Berzkalns says AHL veterans are key to Oilers development path
Rudolfs Berzkalns arrived at Oilers camp as a 58th-overall pick, and the bigger lesson was Bakersfield: AHL veterans are the next classroom.

Rudolfs Berzkalns used his first days at Edmonton Oilers development camp to point to the part of the organization that can speed up a prospect’s climb: the AHL veterans waiting in Bakersfield. The second-round pick, taken 58th overall on June 27 in the 2026 NHL Draft, was one of 27 players on the ice at Rogers Place as Edmonton opened camp after adding five prospects over draft weekend.

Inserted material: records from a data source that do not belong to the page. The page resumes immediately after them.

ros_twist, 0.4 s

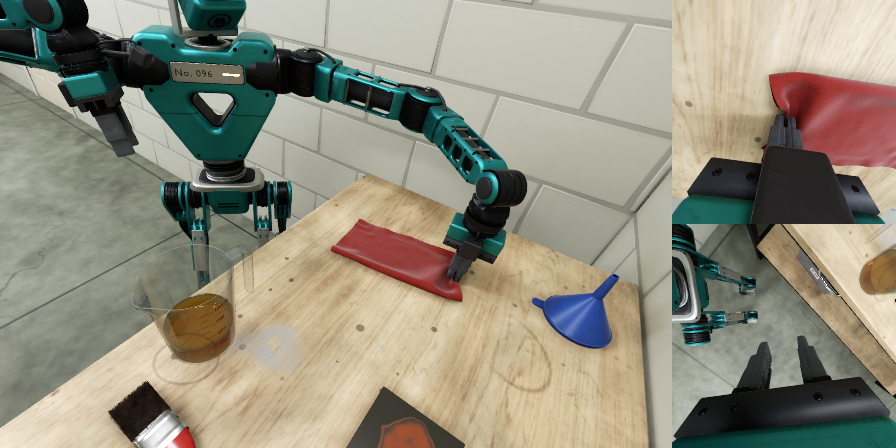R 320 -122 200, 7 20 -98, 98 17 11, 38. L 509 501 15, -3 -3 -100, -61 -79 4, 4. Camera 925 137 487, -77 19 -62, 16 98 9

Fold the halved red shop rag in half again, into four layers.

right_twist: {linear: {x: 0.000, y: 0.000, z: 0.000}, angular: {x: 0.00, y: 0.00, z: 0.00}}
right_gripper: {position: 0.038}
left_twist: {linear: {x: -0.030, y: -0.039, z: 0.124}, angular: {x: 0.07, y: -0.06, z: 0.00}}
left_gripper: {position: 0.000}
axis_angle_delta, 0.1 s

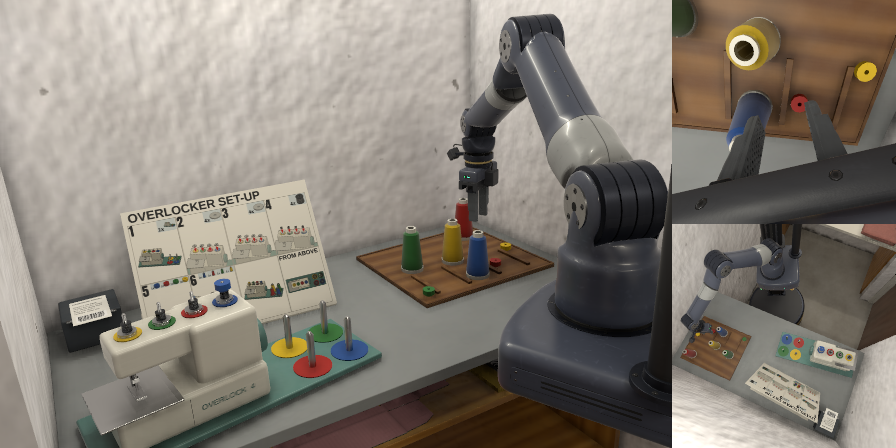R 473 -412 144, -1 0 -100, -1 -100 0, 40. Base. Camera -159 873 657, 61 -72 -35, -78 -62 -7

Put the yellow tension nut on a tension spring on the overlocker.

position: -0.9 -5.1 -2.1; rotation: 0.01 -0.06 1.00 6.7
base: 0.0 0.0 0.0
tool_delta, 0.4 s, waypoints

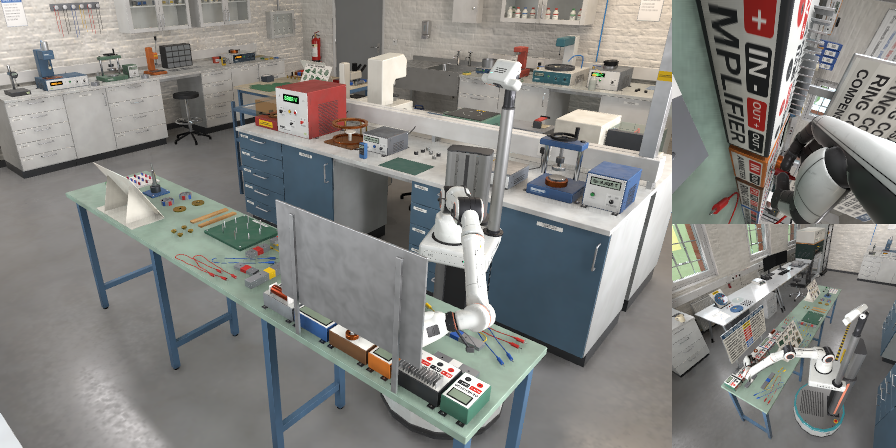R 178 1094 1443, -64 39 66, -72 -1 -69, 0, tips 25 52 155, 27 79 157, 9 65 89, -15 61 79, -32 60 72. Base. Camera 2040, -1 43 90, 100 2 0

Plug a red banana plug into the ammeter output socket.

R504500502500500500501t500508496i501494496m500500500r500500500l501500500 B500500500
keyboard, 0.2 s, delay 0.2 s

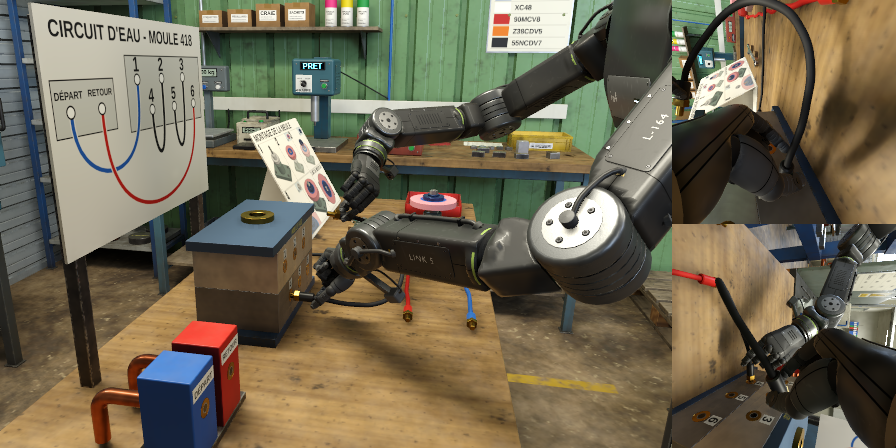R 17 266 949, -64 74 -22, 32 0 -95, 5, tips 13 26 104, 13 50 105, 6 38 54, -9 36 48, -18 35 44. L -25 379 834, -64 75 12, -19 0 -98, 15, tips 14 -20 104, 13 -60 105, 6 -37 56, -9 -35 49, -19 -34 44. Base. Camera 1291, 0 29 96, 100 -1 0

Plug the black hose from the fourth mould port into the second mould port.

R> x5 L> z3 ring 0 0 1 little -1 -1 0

At 6-foot-4 and 204 pounds, Berzkalns fits the profile Edmonton said it wanted down the middle. The left-shot centreman came into camp after a season with the Muskegon Lumberjacks in the USHL, where he played 48 games and produced 13 goals and 12 assists. He also skated in five games at the 2026 world juniors and scored once, giving the Oilers another data point on how he handled stronger competition before his first summer with the club.

Edmonton’s amateur scouting staff has already framed the pick as one aimed at size and upside. Rick Pracey said after the draft that the Oilers viewed Berzkalns as a big centre and believed there is still growth left in his game. That makes the AHL part of the conversation more than a side note. The Bakersfield Condors are the next rung in Edmonton’s development chain, and the organization has long treated Development Camp as the opening step in a longer process that also includes on-ice work, off-ice development and team-building.
That structure matters because the jump from junior and international play to pro hockey is not just about talent. In Bakersfield, prospects start seeing how veterans prepare, recover and handle daily demands before they ever get a real NHL look. Edmonton has used that environment to separate players who are moving forward from those who are simply attending camp, and Berzkalns’ comments fit that larger pattern. The Oilers are not only looking for draft picks who can skate and score at lower levels; they are looking for players who can absorb the habits that AHL regulars bring every day.
Berzkalns’ early message matched the way Edmonton has built its pipeline. The draft gave the Oilers a bigger centre with room to grow, and development camp gave him a first look at the standard that will follow him through Bakersfield if he keeps climbing.